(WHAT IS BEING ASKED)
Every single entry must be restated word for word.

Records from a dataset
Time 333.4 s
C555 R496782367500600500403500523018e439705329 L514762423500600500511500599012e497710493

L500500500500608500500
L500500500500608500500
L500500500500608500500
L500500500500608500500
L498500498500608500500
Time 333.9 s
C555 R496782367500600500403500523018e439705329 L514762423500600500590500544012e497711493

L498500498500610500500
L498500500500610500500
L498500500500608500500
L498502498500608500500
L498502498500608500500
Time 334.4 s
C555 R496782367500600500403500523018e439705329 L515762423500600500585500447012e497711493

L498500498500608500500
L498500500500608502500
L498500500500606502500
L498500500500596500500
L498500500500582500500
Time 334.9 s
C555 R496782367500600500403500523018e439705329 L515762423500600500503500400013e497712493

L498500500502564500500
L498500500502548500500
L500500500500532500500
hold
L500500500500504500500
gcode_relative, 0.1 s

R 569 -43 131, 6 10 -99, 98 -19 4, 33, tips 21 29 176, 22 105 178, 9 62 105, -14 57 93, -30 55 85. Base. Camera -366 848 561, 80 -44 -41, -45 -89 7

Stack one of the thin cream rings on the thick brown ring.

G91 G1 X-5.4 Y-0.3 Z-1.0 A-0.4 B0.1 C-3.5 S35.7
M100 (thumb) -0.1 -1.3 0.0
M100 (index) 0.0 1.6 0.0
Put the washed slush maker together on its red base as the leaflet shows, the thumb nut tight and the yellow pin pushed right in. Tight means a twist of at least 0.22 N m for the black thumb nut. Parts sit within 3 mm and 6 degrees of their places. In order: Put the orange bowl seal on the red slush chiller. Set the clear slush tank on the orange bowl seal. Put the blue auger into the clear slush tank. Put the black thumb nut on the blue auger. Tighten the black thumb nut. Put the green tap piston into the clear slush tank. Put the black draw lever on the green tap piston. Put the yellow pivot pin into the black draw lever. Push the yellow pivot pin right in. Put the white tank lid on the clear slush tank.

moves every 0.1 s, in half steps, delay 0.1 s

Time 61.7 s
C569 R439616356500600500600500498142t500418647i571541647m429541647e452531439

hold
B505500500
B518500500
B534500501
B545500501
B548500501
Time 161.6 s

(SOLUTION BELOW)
Time 333.4 s
C555 R496782367500600500403500523018e439705329 L514762423500600500511500599012e497710493

L500500500500608500500
L500500500500608500500
L500500500500608500500
L500500500500608500500
L498500498500608500500
Time 333.9 s
C555 R496782367500600500403500523018e439705329 L514762423500600500590500544012e497711493

L498500498500610500500
L498500500500610500500
L498500500500608500500
L498502498500608500500
L498502498500608500500
Time 334.4 s
C555 R496782367500600500403500523018e439705329 L515762423500600500585500447012e497711493

L498500498500608500500
L498500500500608502500
L498500500500606502500
L498500500500596500500
L498500500500582500500
Time 334.9 s
C555 R496782367500600500403500523018e439705329 L515762423500600500503500400013e497712493

L498500500502564500500
L498500500502548500500
L500500500500532500500
hold
L500500500500504500500
gcode_relative, 0.1 s

R 569 -43 131, 6 10 -99, 98 -19 4, 33, tips 21 29 176, 22 105 178, 9 62 105, -14 57 93, -30 55 85. Base. Camera -366 848 561, 80 -44 -41, -45 -89 7

Stack one of the thin cream rings on the thick brown ring.

G91 G1 X-5.4 Y-0.3 Z-1.0 A-0.4 B0.1 C-3.5 S35.7
M100 (thumb) -0.1 -1.3 0.0
M100 (index) 0.0 1.6 0.0
Put the washed slush maker together on its red base as the leaflet shows, the thumb nut tight and the yellow pin pushed right in. Tight means a twist of at least 0.22 N m for the black thumb nut. Parts sit within 3 mm and 6 degrees of their places. In order: Put the orange bowl seal on the red slush chiller. Set the clear slush tank on the orange bowl seal. Put the blue auger into the clear slush tank. Put the black thumb nut on the blue auger. Tighten the black thumb nut. Put the green tap piston into the clear slush tank. Put the black draw lever on the green tap piston. Put the yellow pivot pin into the black draw lever. Push the yellow pivot pin right in. Put the white tank lid on the clear slush tank.

moves every 0.1 s, in half steps, delay 0.1 s

Time 61.7 s
C569 R439616356500600500600500498142t500418647i571541647m429541647e452531439

hold
B505500500
B518500500
B534500501
B545500501
B548500501
Time 161.6 s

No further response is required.